Source: https://biotech.law.lsu.edu/cases/FCA/Carpenter_v_US.htm
Timestamp: 2019-04-21 06:19:10+00:00

Document:
Don D. Buchwald argued the cause for petitioners. With him on the briefs were Jed S. Rakoff, Howard W. Goldstein, James Niss, E. Michael Bradley, I. Scott Bieler, and Alan R. Kaufman.
 White, J., delivered the opinion for a unanimous Court as to holding number 2, above.
 Petitioner Winans was co-author of a Wall Street Journal investment advice column which, because of its perceived quality and integrity, had an impact on the market prices of the stocks it discussed. Although he was familiar with the Journal's rule that the column's contents were the Journal's confidential information prior to publication, Winans entered into a scheme with petitioner Felis and another stockbroker who, in exchange for advance information from Winans as to the timing and contents of the column, bought and sold stocks based on the column's probable impact on the market and shared their profits with Winans. On the basis of this scheme, Winans and Felis were convicted of violations of the federal securities laws and of the federal mail and wire fraud statutes, 18 U. S. C. §§ 1341, 1343, which prohibit the use of the mails or of electronic transmissions to execute "any scheme or artifice to defraud, or for obtaining money or property by means of false or fraudulent pretenses, representations, or promises"; petitioner Carpenter was convicted of aiding and abetting. The Court of Appeals affirmed.

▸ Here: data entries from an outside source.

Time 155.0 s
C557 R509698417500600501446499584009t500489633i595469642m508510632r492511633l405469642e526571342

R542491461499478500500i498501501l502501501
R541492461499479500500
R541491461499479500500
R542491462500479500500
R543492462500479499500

 1. Insofar as it affirmed petitioners' convictions under the securities laws, the judgment below is affirmed by an equally divided Court. P. 24.
 2. Petitioners' conspiracy to trade on the Journal's confidential information is within the reach of the mail and wire fraud statutes. Pp. 25-28.

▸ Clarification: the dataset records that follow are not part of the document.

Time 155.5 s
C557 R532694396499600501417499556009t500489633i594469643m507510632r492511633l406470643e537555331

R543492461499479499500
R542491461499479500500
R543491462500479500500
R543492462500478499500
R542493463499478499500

 (a) The Journal had a "property" right in keeping confidential and making exclusive use, prior to publication, of the schedule and contents of Winans' columns, which right is protected by the statutes. The intangible nature of the Journal's right cannot affect this determination, since McNally v. United States, 483 U.S. 350, did not limit the scope of § 1341 to the protection of tangible as opposed to intangible property rights, but merely distinguished protected property rights from unprotected intangible rights to honest and impartial government. Pp. 25-27.

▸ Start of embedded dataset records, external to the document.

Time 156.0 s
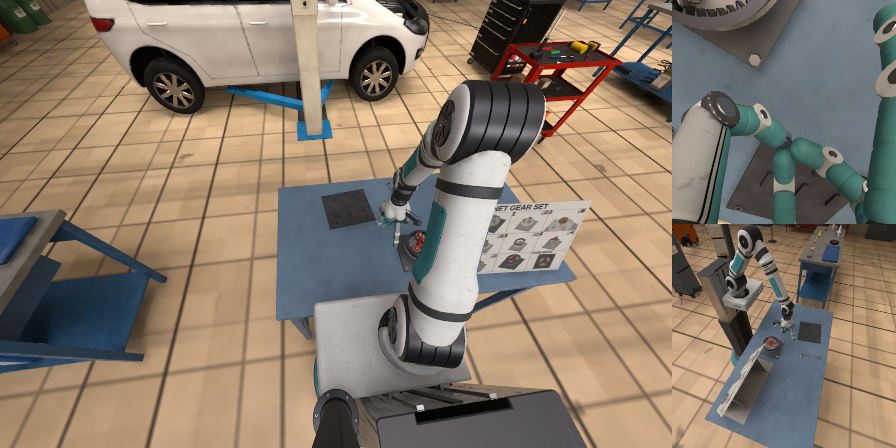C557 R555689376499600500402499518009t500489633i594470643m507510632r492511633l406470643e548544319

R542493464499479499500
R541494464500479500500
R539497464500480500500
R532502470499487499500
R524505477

 (b) Petitioners' activities constituted a scheme to defraud the Journal within the meaning of the statutes. It is irrelevant that petitioners might not have interfered with the Journal's use of its confidential information, publicized the information, deprived the Journal of the first public use of the information, or caused the Journal monetary loss, it being sufficient that the Journal has been deprived of its important right to exclusive use of the information prior to disclosing it to the public. The argument that Winans' conduct merely violated workplace rules and did not amount to proscribed fraudulent activity is untenable, since §§ 1341 and 1343 reach any scheme to deprive another of property by means of fraud, including the fraudulent appropriation to one's own use of property entrusted to one's care by another. Here, Winans violated his fiduciary obligation to protect his employer's confidential information by exploiting that information for his personal benefit, all the while pretending to perform his duty of safeguarding it. Furthermore, the evidence strongly supports the Conclusion that each of the petitioners acted with the required specific intent to defraud. Pp. 27-28.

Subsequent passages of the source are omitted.